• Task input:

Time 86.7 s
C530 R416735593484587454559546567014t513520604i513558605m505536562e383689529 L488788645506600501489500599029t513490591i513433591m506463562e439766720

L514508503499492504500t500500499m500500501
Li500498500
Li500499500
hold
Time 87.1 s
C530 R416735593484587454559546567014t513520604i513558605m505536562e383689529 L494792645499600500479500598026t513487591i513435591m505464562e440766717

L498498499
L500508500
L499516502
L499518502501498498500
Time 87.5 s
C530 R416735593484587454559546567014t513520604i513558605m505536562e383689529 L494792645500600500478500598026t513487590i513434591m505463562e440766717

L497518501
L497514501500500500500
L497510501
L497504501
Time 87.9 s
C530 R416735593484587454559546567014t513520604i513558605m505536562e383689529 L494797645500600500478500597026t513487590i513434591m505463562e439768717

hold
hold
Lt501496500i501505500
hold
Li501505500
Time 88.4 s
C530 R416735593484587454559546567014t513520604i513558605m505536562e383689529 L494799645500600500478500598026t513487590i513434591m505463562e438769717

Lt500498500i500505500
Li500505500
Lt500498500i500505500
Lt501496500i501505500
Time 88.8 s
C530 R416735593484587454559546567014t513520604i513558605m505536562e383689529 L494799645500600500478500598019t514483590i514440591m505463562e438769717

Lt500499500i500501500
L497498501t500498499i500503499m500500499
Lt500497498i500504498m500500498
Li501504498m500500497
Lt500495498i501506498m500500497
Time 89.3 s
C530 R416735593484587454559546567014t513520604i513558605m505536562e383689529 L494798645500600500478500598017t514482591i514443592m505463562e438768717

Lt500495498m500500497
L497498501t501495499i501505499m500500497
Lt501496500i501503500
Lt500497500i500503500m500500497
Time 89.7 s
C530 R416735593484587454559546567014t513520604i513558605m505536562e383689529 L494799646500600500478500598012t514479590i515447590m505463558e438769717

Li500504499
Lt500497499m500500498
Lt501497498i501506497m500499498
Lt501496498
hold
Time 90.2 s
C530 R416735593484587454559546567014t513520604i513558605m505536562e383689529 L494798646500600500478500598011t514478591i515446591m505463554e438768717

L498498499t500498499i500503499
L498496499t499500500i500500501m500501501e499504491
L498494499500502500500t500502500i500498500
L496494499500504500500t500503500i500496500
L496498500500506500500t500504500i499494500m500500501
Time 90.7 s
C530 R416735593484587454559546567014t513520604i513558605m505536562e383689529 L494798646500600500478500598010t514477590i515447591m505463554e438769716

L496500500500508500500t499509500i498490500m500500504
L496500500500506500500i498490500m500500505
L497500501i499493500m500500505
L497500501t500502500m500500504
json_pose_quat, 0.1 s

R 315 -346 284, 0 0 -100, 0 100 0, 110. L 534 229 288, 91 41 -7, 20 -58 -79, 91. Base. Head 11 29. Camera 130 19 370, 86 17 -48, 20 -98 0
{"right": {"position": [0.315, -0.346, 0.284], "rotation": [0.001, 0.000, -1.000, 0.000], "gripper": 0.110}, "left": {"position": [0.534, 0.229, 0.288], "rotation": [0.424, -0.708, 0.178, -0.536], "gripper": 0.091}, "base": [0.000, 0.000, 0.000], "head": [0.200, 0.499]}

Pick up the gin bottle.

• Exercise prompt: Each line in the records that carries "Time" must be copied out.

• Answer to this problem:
Time 86.7 s
Time 87.1 s
Time 87.5 s
Time 87.9 s
Time 88.4 s
Time 88.8 s
Time 89.3 s
Time 89.7 s
Time 90.2 s
Time 90.7 s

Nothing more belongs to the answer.